Но он был и строг; был и непреклонен. Непреклонен к злу, а строг с теми, кого считал и называл «братьями», с теми, кто говорил, что видит ту же истину, пришел к тому же исповеданию. К ним он был требователен, как к самому себе, и малейшее действие или слово, если оно казалось ему отступлением в сторону, вызывало в нем огорчение и суровую отповедь.
У меня много писем Чайковского. Я прочту два из них, уже последнего времени. Они ярко отражают эту строгость к духовно-близким, – в данном случае ко мне, – так же ярко отражая и его собственную, главную, сущность.
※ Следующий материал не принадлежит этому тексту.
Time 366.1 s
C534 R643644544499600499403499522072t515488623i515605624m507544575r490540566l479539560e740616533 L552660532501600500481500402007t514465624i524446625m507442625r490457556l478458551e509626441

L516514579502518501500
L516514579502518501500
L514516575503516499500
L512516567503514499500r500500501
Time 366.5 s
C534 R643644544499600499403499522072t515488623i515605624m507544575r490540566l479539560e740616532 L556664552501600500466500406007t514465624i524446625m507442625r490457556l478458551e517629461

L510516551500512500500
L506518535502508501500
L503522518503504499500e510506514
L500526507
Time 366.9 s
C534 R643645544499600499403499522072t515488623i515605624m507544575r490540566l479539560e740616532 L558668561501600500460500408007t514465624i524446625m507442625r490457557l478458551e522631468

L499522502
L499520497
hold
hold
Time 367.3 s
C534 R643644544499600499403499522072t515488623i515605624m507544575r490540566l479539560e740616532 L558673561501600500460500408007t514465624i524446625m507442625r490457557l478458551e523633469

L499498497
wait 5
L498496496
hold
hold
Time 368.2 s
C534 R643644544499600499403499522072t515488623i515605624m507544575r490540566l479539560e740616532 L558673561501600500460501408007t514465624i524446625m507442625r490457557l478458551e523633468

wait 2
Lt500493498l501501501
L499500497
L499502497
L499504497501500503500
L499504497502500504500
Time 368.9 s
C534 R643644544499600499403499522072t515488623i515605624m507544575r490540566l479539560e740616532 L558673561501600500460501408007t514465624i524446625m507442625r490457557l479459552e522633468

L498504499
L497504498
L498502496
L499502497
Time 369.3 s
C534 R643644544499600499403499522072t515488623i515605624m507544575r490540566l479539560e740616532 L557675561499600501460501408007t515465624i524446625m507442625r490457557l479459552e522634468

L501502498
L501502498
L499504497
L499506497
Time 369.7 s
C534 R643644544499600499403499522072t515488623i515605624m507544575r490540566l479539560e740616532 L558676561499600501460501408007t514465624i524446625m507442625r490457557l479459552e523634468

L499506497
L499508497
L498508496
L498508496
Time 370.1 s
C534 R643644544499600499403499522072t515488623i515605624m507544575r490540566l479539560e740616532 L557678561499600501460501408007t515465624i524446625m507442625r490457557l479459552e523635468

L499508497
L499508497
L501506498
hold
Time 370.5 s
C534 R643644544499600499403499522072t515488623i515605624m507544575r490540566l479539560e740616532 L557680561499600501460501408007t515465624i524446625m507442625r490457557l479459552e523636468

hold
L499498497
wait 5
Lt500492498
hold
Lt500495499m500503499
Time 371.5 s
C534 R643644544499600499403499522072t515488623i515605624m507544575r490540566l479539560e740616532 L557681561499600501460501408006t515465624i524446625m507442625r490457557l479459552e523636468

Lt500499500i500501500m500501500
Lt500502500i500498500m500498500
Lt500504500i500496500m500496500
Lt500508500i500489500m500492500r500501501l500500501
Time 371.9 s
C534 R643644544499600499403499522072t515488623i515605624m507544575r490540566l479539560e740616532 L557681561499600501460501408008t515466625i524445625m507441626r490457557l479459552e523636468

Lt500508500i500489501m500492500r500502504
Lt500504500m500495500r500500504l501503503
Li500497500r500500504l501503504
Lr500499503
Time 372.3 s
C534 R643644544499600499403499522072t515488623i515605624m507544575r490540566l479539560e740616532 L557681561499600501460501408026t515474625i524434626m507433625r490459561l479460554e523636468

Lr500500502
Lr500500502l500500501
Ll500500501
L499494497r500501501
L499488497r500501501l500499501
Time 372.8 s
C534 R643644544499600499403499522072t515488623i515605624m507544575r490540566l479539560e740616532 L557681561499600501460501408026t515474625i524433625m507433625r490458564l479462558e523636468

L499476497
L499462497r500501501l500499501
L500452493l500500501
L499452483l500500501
Но сначала два слова пояснения.
Лето 25 года, последнее лето своей жизни, Чайковский проводил в Медоне, под Парижем. Мы, как всегда, переписывались. Перед тем, как ответить на одно из моих писем, Н. В. прочел стихотворение, тогда мною напечатанное, «Молчи, молчи»…[1].
И вот его письмо от 1 августа 1925 г.
«…Спасибо на теплом слове. Совершенно искренно хотел бы ответить вам тем же. Но, к сожалению, должно быть, я не понимаю (сбоку: так думает NN, восхищенный и формой и содержанием) ваших мыслей, вложенных в ваши прекрасные по форме, на мой взгляд – сатанинские (или, если угодно, байроно-тютчевские) стихи в 23 т. „Совр. Зап.“, – по содержанию.